Hawaiian Airline's saviors
had big doubts before investing

By Russ Lynch
Star-Bulletin



The investor group that recently bought a 67 percent controlling stake in Hawaiian Airlines Inc. had strong doubts about the investment at first, the group's leader told the company's shareholders.

John W. Adams, who became chairman of Hawaiian's board on Jan. 30, said that a business associate asked him about eight months ago to sit in on a meeting with an airline executive who was going to make a pitch for capital.

"I was, to say the least, skeptical," Adams, 52, said at Thursday's annual shareholders' meeting at the Royal Hawaiian Hotel.

Airlines are known to be capital-intensive money losers that are often run by flamboyant executives in a "macho, king-of-the-hill fashion," he said in his first public comments on the purchase.

But Adams said he went away from that first meeting impressed with the no-frills presentation made by Hawaiian's president and chief executive, Bruce R. Nobles.

Still skeptical even as they made a tentative agreement, Adams and his associates insisted on Hawaiian meeting a number of conditions that he said had a good chance of derailing the deal.

They included financial concessions by American Airlines, owner of Hawaiian's DC-10 airplanes, and new union contracts containing labor concessions.
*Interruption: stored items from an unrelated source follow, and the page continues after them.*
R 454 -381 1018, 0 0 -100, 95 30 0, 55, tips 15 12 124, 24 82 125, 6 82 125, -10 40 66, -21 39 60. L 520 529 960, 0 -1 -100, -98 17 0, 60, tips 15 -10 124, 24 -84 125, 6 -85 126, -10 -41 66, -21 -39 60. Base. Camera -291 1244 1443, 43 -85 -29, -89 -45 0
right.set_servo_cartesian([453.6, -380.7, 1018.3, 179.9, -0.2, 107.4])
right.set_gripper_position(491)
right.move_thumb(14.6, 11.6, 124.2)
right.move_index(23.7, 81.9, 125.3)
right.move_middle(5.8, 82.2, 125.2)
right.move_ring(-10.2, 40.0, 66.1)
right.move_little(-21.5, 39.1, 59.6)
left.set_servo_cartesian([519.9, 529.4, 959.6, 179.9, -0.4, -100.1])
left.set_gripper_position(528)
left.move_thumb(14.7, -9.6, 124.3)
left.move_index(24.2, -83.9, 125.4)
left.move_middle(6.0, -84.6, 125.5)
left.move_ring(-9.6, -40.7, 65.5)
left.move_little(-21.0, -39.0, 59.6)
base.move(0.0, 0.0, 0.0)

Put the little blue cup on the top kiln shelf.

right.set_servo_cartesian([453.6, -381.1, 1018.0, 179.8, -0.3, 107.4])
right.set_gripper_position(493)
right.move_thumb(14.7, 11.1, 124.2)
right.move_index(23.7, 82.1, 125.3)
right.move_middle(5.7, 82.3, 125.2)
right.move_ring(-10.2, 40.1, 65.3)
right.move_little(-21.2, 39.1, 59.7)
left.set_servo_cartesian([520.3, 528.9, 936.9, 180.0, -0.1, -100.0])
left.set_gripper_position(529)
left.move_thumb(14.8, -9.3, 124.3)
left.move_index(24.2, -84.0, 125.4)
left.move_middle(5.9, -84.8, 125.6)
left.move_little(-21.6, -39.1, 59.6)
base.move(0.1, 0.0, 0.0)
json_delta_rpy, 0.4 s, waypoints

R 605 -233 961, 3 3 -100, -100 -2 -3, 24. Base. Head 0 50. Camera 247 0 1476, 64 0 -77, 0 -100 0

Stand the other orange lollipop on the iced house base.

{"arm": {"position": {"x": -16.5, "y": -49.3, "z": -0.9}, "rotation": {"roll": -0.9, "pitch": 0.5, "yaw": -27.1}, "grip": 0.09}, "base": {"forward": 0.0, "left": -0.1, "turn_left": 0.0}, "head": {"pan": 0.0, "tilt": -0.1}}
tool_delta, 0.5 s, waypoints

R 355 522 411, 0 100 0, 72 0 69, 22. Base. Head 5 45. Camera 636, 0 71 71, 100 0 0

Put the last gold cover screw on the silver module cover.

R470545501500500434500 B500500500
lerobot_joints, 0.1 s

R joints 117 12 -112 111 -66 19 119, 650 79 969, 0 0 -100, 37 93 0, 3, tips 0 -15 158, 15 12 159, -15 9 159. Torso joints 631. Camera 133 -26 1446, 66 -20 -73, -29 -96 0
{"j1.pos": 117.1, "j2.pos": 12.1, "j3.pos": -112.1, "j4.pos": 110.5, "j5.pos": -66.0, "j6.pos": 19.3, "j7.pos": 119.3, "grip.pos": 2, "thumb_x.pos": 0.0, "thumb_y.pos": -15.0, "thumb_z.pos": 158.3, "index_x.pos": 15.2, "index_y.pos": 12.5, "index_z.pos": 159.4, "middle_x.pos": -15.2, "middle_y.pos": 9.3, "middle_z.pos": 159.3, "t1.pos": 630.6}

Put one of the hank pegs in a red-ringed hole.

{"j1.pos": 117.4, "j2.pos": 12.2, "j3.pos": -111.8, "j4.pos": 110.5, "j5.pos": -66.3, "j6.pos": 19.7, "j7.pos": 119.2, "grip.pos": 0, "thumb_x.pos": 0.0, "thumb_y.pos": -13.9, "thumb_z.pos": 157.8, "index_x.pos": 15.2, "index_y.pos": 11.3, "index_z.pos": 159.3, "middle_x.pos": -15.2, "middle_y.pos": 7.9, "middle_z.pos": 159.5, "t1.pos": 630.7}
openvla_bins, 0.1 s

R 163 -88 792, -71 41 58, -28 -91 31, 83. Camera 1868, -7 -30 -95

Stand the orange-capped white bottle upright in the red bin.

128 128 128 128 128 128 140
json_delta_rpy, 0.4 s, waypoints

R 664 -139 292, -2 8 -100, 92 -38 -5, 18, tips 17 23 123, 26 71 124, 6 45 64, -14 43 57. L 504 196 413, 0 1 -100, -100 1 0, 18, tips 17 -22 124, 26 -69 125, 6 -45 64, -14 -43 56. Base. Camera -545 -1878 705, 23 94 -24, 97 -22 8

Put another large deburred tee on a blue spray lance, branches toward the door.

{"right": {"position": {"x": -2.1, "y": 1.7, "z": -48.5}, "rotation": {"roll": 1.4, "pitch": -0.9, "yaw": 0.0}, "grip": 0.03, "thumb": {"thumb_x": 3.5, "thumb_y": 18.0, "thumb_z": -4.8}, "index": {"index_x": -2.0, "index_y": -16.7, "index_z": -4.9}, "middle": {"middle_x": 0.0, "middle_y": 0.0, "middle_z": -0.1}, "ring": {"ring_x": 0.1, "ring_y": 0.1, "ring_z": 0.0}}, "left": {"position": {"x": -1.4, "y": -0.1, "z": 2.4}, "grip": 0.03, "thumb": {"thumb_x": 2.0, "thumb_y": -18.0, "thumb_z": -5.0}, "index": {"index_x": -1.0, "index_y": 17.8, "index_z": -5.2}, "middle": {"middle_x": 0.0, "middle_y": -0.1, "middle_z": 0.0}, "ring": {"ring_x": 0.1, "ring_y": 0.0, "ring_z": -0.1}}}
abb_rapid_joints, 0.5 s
Hawaiian came through with both. The fact the airline is beginning to show profits shows the investment was the right thing to do, Adams said.

After Thursday's shareholders' meeting, Adams said that he and his associates had been studying airlines for a year or 18 months before the investment in Hawaiian, but they were looking at the big-name carriers undergoing reorganizations.

Adams is president of Smith Management Co., the New York investment firm that put together Airline Investors Partnership, which bought control of Hawaiian.

He and five other AIP nominees were re-elected to the board Thursday.

Under the deal in which it bought 18.2 million new Hawaiian shares at the end of January, AIP won the right to six of the 11 board seats. The other AIP representatives are Richard F. Conway, 42; Robert G. Coo, 54; William Boyce Lum, 57; Richard K. Matros, 42; and Edward Z. Safady, 38.

Also re-elected to the board were three union representatives: state Sen. Carol A. Fukunaga, 48, nominated by the Association of Flight Attendants; Reno F. Morella, 47, a DC-10 captain with the Air Line Pilots Association; and Samson Poomaihealani, 54, from the International Association of Machinists. Also re-elected were Todd G. Cole, 75, a retired financial executive who later held top posts at Frontier Airlines and Eastern Airlines; and Nobles, 49, Hawaiian's top executive since 1993.